Here are several of 100% working, simple, and yet very powerful TIPs on how AWK can be used to parse/process the server log (apache’s “access.log”) to return the data about website visitors and other useful statistics:
1. Find the number of total unique visitors:
cat access.log | awk '{print $1}' | sort | uniq -c | wc -l
2. Find the number of unique visitors today:
cat access.log | grep `date '+%e/%b/%G'` | awk '{print $1}' | sort | uniq -c | wc -l
3. Find the number of unique visitors this month:
cat access.log | grep `date '+%b/%G'` | awk '{print $1}' | sort | uniq -c | wc -l
4. Find the number of unique visitors on arbitrary date – for example March 22nd of 2007:
cat access.log | grep 22/Mar/2007 | awk '{print $1}' | sort | uniq -c | wc -l
5. (based on #3) Find the number of unique visitors for the month of March:
cat access.log | grep Mar/2007 | awk '{print $1}' | sort | uniq -c | wc -l
6. Show the sorted statistics of “number of visits/requests” “visitor’s IP address”:
cat access.log | awk '{print "requests from " $1}' | sort | uniq -c | sort
- for better understanding here is a snapshot/part of the result:
- …. …. …. …. …. ….
4217 requests from 68.25.101.134
4374 requests from 78.14.245.20
4601 requests from 71.222.80.119
4829 requests from 92.73.226.209
4892 requests from 70.45.131.7
5003 requests from 214.178.52.97
5294 requests from 129.21.217.229
7249 requests from 68.32.32.64
15739 requests from 68.46.26.47
16105 requests from 61.299.15.129
29140 requests from 68.208.154.18
196452 requests from 139.21.68.20
603581 requests from 102.78.30.12
7. Similarly by adding “grep date”, as in above tips, the same statistics will be produces for “that” date:
cat access.log | grep 26/Mar/2007 | awk '{print "requests from " $1}' | sort | uniq -c | sort
Below is the “very general” about the above: :)

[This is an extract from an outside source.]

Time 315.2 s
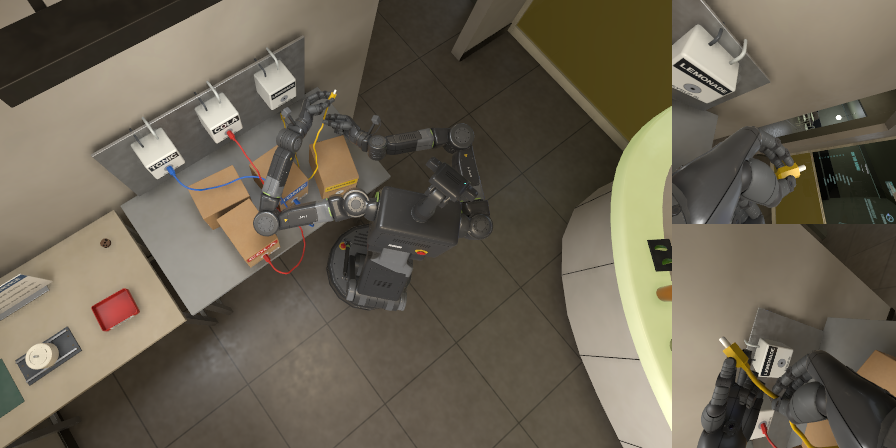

There is a certain point in the life of any website owner when he/she stops in the middle of the street/hall/train/plane puzzled with a question: “hm… how many creatures did actually see my work?”, or even “how many creatures did see my work today?” The answer lies in front of the eyes, we just often do not see it – due to the simple fact that
we are sure we see everything ;)
but it is there… there, in a server log.
There are tons of log analyzer software out there, just go to sourceforge.net and look for one – you’ll see plenty (good example is awstats), but what if something very simple needed, and what if installing all other software is overhead, and most of the cases, another security risk? Then we go to Google, find this blog and keep reading :)
There is a very powerful, yet not well used (known?) language/tool as AWK which is there on almost any Linux/Unix. The purpose is simple:
“AWK is a general purpose programming language that is designed for processing text-based data, either in files or data streams.”